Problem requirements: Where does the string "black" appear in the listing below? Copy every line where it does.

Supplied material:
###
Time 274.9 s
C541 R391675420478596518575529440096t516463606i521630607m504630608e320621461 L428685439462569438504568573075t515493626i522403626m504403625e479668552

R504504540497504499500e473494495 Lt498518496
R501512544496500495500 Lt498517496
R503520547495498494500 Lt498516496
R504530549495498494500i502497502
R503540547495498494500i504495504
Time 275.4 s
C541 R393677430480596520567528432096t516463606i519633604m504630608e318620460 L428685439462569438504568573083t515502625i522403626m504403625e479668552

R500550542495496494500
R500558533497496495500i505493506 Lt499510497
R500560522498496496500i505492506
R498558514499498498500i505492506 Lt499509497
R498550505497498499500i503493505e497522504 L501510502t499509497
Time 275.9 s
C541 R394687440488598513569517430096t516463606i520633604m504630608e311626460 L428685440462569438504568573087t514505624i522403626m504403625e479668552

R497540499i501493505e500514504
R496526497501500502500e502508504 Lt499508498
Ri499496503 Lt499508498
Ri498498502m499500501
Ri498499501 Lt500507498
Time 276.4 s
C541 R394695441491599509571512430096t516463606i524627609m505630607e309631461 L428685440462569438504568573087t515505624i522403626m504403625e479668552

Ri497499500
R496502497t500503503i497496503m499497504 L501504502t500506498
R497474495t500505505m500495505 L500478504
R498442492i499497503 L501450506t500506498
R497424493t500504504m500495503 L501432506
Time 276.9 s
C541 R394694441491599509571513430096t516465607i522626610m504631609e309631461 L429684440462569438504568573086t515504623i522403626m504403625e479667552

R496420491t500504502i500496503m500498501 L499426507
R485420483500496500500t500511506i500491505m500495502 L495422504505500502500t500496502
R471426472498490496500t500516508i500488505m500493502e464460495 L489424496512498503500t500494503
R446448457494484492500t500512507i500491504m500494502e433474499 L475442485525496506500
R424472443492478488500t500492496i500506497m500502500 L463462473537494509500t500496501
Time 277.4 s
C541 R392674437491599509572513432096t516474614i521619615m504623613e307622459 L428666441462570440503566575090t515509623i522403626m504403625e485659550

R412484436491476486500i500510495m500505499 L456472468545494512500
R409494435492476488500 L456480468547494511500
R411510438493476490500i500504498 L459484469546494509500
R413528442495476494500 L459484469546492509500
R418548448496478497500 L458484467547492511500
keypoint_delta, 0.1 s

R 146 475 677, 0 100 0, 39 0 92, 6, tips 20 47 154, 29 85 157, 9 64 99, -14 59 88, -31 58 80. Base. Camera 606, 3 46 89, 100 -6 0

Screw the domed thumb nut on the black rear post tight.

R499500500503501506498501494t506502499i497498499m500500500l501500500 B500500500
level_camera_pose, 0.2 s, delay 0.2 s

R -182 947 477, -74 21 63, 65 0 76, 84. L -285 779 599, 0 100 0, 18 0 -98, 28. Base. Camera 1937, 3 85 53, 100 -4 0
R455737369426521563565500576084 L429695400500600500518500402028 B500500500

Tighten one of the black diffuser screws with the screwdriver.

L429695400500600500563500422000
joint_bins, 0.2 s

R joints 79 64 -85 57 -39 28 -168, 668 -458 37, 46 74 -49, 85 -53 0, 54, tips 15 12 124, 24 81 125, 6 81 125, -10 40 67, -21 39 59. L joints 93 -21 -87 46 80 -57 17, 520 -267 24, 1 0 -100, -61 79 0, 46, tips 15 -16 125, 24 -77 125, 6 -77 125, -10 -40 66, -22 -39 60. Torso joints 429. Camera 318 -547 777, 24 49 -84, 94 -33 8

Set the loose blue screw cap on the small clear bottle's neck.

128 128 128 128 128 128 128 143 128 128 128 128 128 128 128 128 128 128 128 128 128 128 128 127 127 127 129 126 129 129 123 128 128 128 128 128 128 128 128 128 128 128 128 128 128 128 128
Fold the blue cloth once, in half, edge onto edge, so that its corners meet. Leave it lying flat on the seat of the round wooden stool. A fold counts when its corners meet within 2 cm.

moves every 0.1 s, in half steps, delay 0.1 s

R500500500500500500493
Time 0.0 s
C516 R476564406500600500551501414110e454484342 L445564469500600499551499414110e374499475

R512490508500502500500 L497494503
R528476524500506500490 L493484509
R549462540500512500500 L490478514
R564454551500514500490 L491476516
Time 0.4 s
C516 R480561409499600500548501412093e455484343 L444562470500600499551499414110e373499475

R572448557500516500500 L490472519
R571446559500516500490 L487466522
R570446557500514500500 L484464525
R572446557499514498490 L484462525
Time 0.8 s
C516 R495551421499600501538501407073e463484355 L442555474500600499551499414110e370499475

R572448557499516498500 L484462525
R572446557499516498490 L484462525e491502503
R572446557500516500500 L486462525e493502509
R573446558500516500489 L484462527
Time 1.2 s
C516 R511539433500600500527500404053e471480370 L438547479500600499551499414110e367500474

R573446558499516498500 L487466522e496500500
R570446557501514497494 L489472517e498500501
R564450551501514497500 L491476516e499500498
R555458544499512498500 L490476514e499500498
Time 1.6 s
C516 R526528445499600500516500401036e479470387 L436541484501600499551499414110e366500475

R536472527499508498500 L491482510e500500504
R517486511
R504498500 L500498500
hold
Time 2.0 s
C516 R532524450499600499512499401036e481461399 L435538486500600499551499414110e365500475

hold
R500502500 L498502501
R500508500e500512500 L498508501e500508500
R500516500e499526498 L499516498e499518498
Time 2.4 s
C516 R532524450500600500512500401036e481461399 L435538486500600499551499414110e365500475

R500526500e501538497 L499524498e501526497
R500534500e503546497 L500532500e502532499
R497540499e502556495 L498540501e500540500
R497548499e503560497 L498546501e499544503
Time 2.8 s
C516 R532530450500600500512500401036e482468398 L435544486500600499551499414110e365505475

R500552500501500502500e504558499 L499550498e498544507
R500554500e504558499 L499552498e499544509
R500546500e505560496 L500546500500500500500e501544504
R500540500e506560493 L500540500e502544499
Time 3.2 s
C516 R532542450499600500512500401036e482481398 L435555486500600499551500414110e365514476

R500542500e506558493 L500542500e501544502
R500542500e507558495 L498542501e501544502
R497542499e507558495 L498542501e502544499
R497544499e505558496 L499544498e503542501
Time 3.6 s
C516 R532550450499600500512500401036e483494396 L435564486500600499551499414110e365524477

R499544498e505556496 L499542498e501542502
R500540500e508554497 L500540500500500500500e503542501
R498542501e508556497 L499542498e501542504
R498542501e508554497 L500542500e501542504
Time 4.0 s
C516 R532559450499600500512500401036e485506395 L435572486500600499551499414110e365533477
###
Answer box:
Screw the domed thumb nut on the black rear post tight.
Tighten one of the black diffuser screws with the screwdriver.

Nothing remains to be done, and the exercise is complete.